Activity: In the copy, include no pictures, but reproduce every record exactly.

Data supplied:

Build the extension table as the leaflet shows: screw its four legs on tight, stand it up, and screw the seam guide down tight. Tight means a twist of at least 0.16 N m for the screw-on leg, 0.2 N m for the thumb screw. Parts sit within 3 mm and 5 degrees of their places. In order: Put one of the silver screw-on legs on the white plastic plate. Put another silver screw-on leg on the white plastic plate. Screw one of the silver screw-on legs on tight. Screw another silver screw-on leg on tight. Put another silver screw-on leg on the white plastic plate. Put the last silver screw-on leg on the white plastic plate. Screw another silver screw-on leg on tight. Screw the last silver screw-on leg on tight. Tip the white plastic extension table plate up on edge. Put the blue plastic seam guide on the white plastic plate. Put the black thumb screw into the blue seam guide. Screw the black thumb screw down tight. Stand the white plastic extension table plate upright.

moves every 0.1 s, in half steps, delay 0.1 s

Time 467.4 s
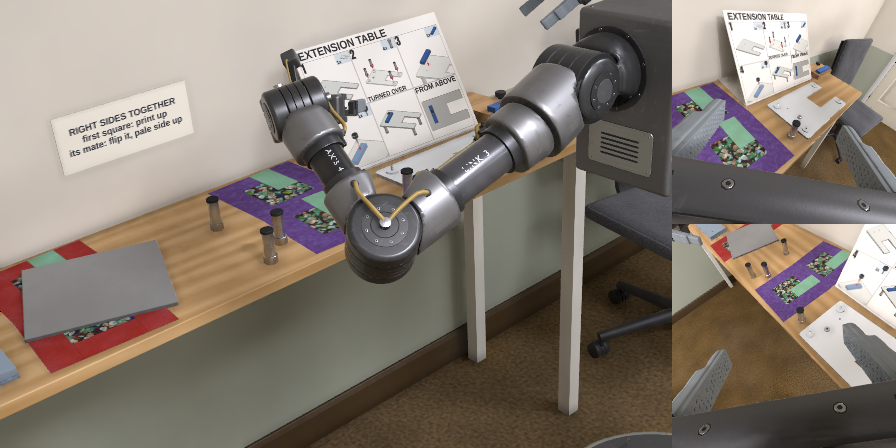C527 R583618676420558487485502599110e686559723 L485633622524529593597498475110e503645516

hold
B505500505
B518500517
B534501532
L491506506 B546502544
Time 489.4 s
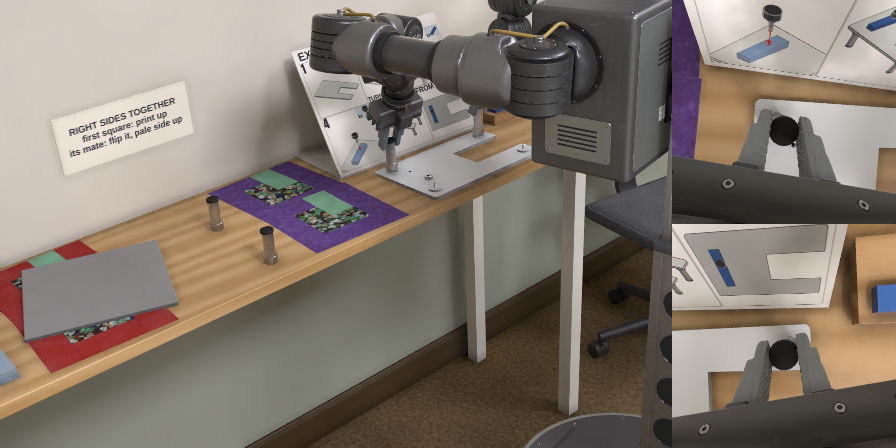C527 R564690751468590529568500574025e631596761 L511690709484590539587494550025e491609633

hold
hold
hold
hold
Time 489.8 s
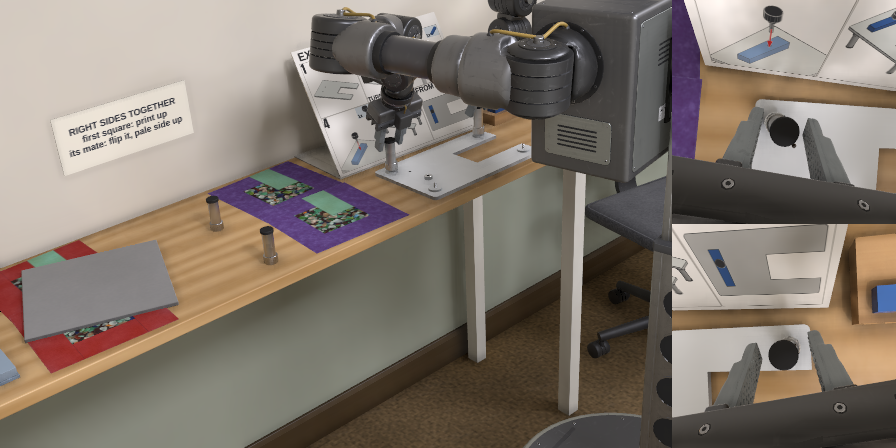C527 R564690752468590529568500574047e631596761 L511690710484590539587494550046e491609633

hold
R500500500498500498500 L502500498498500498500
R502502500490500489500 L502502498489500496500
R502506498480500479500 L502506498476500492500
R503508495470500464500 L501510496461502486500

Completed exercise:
Build the extension table as the leaflet shows: screw its four legs on tight, stand it up, and screw the seam guide down tight. Tight means a twist of at least 0.16 N m for the screw-on leg, 0.2 N m for the thumb screw. Parts sit within 3 mm and 5 degrees of their places. In order: Put one of the silver screw-on legs on the white plastic plate. Put another silver screw-on leg on the white plastic plate. Screw one of the silver screw-on legs on tight. Screw another silver screw-on leg on tight. Put another silver screw-on leg on the white plastic plate. Put the last silver screw-on leg on the white plastic plate. Screw another silver screw-on leg on tight. Screw the last silver screw-on leg on tight. Tip the white plastic extension table plate up on edge. Put the blue plastic seam guide on the white plastic plate. Put the black thumb screw into the blue seam guide. Screw the black thumb screw down tight. Stand the white plastic extension table plate upright.

moves every 0.1 s, in half steps, delay 0.1 s

Time 467.4 s
C527 R583618676420558487485502599110e686559723 L485633622524529593597498475110e503645516

hold
B505500505
B518500517
B534501532
L491506506 B546502544
Time 489.4 s
C527 R564690751468590529568500574025e631596761 L511690709484590539587494550025e491609633

hold
hold
hold
hold
Time 489.8 s
C527 R564690752468590529568500574047e631596761 L511690710484590539587494550046e491609633

hold
R500500500498500498500 L502500498498500498500
R502502500490500489500 L502502498489500496500
R502506498480500479500 L502506498476500492500
R503508495470500464500 L501510496461502486500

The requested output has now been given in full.